How Remote Video Auditing Can Improve OR Operations

Di Capua John GIncreasing operating room efficiencies is an uphill task, as there is an almost constant flow of activity in this area. Coordination among teams of surgeons, nurses and support staff is essential for an optimal surgical environment as well as efficient turnover times.

There are a number of practices and processes that can improve efficiencies and utilization by increasing engagement in the OR. However, these only work if every staff member is 100 percent compliant. But how can a healthcare organization ensure this compliance without resorting to rigorous accountability and  punitive measures?

According to John Di Capua, MD, CEO of North American Partners in Anesthesia and senior vice president of anesthesiology services for the North Shore-Long Island Jewish Health System in Manhasset, N.Y., the answer lies in remote video auditing technology.

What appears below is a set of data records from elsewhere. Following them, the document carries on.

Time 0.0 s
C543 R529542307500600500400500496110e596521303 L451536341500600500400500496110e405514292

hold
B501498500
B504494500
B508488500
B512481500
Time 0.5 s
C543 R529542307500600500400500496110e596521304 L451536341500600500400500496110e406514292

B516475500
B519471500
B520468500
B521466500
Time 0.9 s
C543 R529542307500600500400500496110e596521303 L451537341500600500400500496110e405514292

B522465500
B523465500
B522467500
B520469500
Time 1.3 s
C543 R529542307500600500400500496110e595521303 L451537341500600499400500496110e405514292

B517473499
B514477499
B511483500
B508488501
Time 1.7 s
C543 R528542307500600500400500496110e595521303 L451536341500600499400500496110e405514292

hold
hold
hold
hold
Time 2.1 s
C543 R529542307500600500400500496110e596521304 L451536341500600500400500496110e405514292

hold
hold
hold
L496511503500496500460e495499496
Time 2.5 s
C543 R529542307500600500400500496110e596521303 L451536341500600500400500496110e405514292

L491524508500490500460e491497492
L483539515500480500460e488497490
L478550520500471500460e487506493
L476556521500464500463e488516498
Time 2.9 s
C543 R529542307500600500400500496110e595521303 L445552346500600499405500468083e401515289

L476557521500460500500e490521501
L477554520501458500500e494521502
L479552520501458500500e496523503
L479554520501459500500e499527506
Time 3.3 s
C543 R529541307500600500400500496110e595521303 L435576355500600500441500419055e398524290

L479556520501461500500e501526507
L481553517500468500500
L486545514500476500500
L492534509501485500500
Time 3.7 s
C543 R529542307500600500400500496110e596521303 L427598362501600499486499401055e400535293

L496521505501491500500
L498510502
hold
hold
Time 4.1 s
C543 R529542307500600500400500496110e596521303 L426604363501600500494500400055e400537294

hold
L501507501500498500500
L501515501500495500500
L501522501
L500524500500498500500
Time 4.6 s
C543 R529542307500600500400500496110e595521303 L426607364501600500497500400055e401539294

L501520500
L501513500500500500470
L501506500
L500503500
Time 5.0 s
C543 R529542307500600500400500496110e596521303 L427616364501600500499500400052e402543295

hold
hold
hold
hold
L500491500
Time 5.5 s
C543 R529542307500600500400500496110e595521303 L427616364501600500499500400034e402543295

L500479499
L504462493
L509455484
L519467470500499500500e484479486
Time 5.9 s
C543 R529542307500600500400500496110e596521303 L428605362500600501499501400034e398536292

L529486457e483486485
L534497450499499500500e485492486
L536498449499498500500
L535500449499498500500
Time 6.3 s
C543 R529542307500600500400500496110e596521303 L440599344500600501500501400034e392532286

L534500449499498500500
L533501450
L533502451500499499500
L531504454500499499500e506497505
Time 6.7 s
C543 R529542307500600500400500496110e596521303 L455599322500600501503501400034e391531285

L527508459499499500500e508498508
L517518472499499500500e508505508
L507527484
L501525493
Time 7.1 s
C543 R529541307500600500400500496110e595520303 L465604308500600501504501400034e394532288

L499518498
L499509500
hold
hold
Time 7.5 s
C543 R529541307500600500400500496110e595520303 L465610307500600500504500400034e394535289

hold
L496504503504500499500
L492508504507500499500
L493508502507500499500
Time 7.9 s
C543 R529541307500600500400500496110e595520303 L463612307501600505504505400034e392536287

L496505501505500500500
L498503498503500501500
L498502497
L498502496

"For the first time, we are collecting unbiased information about activities in the OR," says Dr. Di Capua. "With RVA capturing data on 100 percent of these activities, the statistical power of the data that is gathered is unquestionable — allowing us to implement strategies that deliver better care through enhancements to overall performance, operating efficiencies and patient safety."

Origins of RVA for the OR

In 2007, NAPA introduced the concept of surgical safety checklists in a North Shore-Long Island Jewish hospital and then subsequently deployed the tool in all NAPA hospitals. "But we were still seeing mistakes in the OR," says Dr. Di Capua. "In this pressurized environment, it's easy for the team to miss a step in the checklist process. So we started thinking not only about how to deploy the checklist, but also how to make sure that every team member was engaged with it. RVA technology presented itself as an option to accomplish this.”

Dr. Di Capua saw that RVA was being used at North Shore University Hospital in Manhasset, N.Y., to ensure hand washing compliance in the intensive care unit. Cameras were placed near hand washing stations. The feed was monitored and data was collected. Real-time OR status information and OR performance feedback was posted to wall-mounted, digital scoreboards. With the scores streaming directly onto the boards  — and without mentioning any individual names — compliance quickly zoomed from less than 10 percent to nearly 100 percent.

This success led NAPA to partner with Arrowsight, a company focused on providing operational improvement solutions, in order to develop proprietary RVA technology for the OR, called NAPA Peak Performance². "We adapted remote video auditing for the OR to improve compliance with checklists, increase OR efficiency and productivity and ultimately, enhance the quality of care that was being delivered," says Dr. Di Capua.

Pilot Program

The program to introduce RVA technology in the OR was deployed in early 2013 at Forest Hills (N.Y.) Hospital. According to Dr. Di Capua, the program involved setting up LED boards wherever the departmental leaders wanted them — at the nurses' stations, in the anesthesia department as well as in the waiting rooms. These boards displayed the status of the surgery and made that information available to everyone, including patients' families.

An auditor was also assigned to monitor the system and communicate with the surgeons and support team. For example, as soon as the auditor saw that a procedure in the OR was complete, he would alert all the team members who were affected by turnover times. The information displayed on the boards was also made available via a smartphone application. Surgeons could download the app and thus be informed as soon as a procedure in the OR was complete, in addition to knowing when the room was ready for the next procedure.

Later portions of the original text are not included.